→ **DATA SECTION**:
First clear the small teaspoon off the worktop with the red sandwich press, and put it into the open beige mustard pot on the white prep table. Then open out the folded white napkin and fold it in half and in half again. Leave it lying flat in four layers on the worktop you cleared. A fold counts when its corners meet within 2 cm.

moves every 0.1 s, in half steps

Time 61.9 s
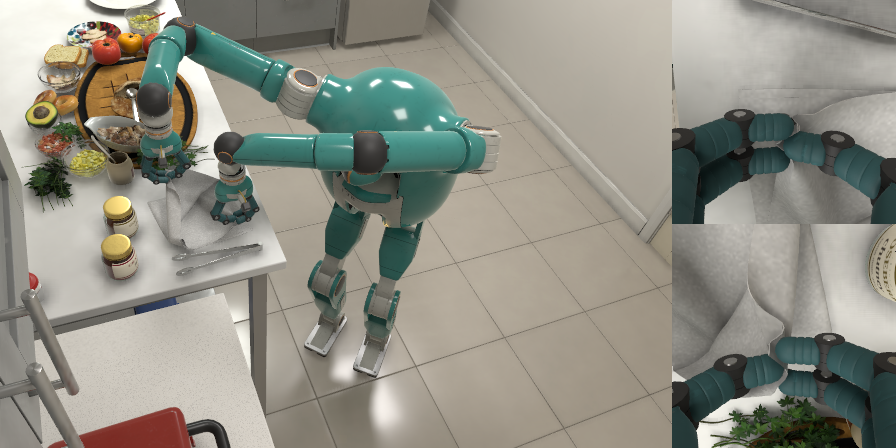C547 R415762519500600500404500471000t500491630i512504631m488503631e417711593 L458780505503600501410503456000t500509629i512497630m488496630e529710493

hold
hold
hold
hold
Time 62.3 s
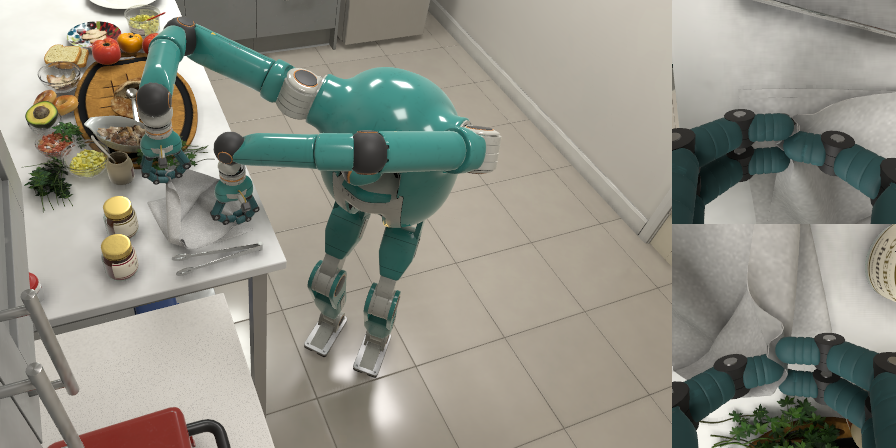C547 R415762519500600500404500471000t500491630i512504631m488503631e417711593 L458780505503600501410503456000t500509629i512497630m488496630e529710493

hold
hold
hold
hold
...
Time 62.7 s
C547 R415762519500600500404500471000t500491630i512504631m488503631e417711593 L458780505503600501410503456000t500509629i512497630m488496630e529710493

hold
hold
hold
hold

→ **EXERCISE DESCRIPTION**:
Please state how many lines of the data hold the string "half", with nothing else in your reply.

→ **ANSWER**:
2